Infância (infância?)
Por Antônio Damasceno (de Formiga/MG)
Estou num avarandado espaçoso, numa casa bonita à beira do imenso Lago de Furnas ao entardecer. A passarada voltando aos seus ninhais, o horizonte incandescido. Lembro-me de mim, dos morros, dos trilhos, da casinha à beira do córrego muito limpo, do povoado da Paroba muito pobre onde nasci. Dali, logo me levaram embora, pra Vargem Grande, lugar menos longe da cidade. E deste lugar para a cidade, outro mundo para o menino da roça, onde hoje estou.
Tantos anos passados, trago comigo as marcas das tristezas e pequenas alegrias vividas naqueles mundos antigos: a Paroba e a Vargem Grande (Varge Grande, dita).

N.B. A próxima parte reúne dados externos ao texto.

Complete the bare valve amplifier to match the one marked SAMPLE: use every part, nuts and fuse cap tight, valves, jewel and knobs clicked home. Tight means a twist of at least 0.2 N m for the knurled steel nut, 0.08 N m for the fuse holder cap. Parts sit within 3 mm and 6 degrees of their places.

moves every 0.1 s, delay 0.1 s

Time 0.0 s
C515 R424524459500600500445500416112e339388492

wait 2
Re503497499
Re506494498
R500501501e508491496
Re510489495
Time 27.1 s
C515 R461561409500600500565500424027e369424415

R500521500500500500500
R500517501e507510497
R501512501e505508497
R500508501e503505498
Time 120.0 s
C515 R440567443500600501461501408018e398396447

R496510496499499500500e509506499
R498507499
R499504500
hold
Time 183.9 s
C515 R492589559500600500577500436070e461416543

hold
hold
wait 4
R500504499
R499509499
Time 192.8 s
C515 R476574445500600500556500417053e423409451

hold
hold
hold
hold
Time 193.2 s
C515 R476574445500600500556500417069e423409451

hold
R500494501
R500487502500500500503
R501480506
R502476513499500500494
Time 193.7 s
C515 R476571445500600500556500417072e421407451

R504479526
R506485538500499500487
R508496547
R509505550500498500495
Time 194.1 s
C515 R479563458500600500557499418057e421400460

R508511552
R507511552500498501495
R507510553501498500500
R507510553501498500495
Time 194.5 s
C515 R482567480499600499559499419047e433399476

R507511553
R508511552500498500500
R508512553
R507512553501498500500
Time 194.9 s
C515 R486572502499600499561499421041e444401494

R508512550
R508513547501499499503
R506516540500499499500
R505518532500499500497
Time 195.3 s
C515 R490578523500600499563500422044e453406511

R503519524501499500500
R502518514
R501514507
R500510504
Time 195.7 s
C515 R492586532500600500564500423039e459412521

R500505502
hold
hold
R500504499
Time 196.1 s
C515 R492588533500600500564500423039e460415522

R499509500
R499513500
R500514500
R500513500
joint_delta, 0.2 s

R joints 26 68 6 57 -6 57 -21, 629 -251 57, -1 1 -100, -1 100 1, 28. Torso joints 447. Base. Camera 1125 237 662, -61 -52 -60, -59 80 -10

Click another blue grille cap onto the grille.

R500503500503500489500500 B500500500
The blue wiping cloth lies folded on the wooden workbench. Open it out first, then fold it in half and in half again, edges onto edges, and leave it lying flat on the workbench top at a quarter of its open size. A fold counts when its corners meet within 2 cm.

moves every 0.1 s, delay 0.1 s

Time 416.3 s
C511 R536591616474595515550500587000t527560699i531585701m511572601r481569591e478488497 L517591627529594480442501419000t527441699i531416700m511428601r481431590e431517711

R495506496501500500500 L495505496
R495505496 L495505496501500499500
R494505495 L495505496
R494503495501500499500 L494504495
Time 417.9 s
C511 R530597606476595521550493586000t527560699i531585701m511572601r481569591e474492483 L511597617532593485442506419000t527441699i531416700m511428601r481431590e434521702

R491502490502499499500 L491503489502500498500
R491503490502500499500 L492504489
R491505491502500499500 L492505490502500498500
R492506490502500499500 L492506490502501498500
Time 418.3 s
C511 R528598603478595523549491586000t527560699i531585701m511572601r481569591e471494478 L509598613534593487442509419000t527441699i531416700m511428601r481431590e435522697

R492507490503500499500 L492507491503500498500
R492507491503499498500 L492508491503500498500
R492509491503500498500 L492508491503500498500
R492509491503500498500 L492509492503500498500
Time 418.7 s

Da Paroba a memória me devolve o garotinho esperto indo e vindo da casa da Vó, que fazia os biscoitos fritos inesquecíveis para este neto adorado. Mais tarde, o menino sujo e apressado, com a enxada nas costas e o caldeirãozinho pendurado, indo e vindo apressado pelo trilho: o cafezal para capinar sozinho, a volta, a escuridão, a cruz à beira do caminho, o medo.
Da “Varge Grande” me lembro da despedida do meu pai morto aos trinta e dois anos; do córrego com muitos poços onde a gente nadava e pescava; da gatinha raquítica e manhosa, do Duque, meu cachorro fiel correndo comigo pelos pastos. Da liberdade. Lembro-me da casa de pau-a-pique barreada, do moinho de fazer fubá girando, girando, da cachoeira com sua música eterna.
O tempo passou. Fui embora daquele esquecido mundo rural e do menino que fui. Mas aqueles lugares nunca foram embora de mim.
Vou indo com a enxadinha nas costas, o caldeirãozinho no cabo, cumprindo a sina de ter de tornar-me adulto antes do tempo. Depois a panha do café, o carro de boi e eu criança aprendendo a ser candieiro com o carreiro Zé do Tio. A volta pra casinha barreada de pau-a-pique. A escola da roça, longe, longe. Menino sem pai, apanhando dos colegas pelos caminhos, sem ter pra quem contar.
Depois, menino empregado de fazenda, levantando com o cantar do galo, com o gelo das madrugadas. Pegar o cavalo, levar o leite pra cidade, para onde acabei indo: engraxar sapatos na praça, vender frutas pelas ruas e pegar malas no trem. E um emprego salvador.
Voltei à Paroba dias atrás, sessenta e tantos anos depois. Não deveria ter feito isso. Tudo virou pastagens e florestas de eucaliptos. Do alto, tentei adivinhar onde ficava a nossa casinha lá no pé do morro, mas não existem mais sinais dela; nem da casa grande da minha avó paterna tão querida. Tudo virou floresta. Sumiram os trilhos, o corregozinho de água limpa e o cafezal do outro lado.
Fui embora dali há tantos anos, espremido feito berne para sobreviver. Tantas guerras, muitas vezes vencedor (até porque estou vivo) e às vezes vencido. A vida ficou me devendo, pelo menos em parte, uma infância. Da casinha de pau-a-pique barreada tenho um quadro na parede. Plagiando Drummond: “Mas como dói!”
A passarada já se foi. A noite desceu sobre o Lago de Furnas.
E eu confesso que sobrevivi!
P. S. Escrito para José Orosimbo Damasceno, “Zé do Tio,” que um dia me ensinou a ser candieiro.